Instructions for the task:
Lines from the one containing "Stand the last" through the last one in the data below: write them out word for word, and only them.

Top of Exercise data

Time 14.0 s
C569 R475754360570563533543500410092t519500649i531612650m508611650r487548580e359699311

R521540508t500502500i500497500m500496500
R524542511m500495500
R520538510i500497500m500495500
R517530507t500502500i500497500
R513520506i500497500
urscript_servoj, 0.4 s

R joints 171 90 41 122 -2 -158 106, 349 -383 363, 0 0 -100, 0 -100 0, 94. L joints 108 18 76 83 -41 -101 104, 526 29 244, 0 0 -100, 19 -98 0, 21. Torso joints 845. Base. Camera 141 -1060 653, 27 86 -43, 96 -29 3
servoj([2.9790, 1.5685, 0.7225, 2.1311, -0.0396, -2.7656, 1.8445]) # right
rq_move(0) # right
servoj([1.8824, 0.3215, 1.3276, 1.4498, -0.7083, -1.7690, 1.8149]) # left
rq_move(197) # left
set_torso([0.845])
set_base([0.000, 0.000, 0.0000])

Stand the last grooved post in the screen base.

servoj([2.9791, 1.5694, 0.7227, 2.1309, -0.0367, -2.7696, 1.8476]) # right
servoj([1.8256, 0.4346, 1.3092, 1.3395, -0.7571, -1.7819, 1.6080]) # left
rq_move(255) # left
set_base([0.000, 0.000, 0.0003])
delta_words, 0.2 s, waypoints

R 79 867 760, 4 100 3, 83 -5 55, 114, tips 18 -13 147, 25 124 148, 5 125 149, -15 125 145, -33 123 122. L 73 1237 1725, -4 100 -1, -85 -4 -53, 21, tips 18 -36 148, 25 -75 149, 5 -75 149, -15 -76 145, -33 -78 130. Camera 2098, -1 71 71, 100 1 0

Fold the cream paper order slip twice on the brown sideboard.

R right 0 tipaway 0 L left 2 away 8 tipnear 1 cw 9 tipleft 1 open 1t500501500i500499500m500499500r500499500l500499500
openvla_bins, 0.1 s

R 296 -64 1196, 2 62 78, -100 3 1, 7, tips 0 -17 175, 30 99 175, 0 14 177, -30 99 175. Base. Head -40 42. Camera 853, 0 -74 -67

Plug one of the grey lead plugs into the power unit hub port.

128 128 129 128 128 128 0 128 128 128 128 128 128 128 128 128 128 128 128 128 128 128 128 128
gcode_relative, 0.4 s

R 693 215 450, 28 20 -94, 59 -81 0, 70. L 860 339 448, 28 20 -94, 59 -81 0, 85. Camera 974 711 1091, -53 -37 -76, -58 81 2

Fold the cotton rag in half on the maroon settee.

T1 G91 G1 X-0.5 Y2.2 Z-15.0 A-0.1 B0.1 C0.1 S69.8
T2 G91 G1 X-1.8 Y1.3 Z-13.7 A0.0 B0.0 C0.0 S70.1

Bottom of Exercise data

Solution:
Stand the last grooved post in the screen base.

servoj([2.9791, 1.5694, 0.7227, 2.1309, -0.0367, -2.7696, 1.8476]) # right
servoj([1.8256, 0.4346, 1.3092, 1.3395, -0.7571, -1.7819, 1.6080]) # left
rq_move(255) # left
set_base([0.000, 0.000, 0.0003])
delta_words, 0.2 s, waypoints

R 79 867 760, 4 100 3, 83 -5 55, 114, tips 18 -13 147, 25 124 148, 5 125 149, -15 125 145, -33 123 122. L 73 1237 1725, -4 100 -1, -85 -4 -53, 21, tips 18 -36 148, 25 -75 149, 5 -75 149, -15 -76 145, -33 -78 130. Camera 2098, -1 71 71, 100 1 0

Fold the cream paper order slip twice on the brown sideboard.

R right 0 tipaway 0 L left 2 away 8 tipnear 1 cw 9 tipleft 1 open 1t500501500i500499500m500499500r500499500l500499500
openvla_bins, 0.1 s

R 296 -64 1196, 2 62 78, -100 3 1, 7, tips 0 -17 175, 30 99 175, 0 14 177, -30 99 175. Base. Head -40 42. Camera 853, 0 -74 -67

Plug one of the grey lead plugs into the power unit hub port.

128 128 129 128 128 128 0 128 128 128 128 128 128 128 128 128 128 128 128 128 128 128 128 128
gcode_relative, 0.4 s

R 693 215 450, 28 20 -94, 59 -81 0, 70. L 860 339 448, 28 20 -94, 59 -81 0, 85. Camera 974 711 1091, -53 -37 -76, -58 81 2

Fold the cotton rag in half on the maroon settee.

T1 G91 G1 X-0.5 Y2.2 Z-15.0 A-0.1 B0.1 C0.1 S69.8
T2 G91 G1 X-1.8 Y1.3 Z-13.7 A0.0 B0.0 C0.0 S70.1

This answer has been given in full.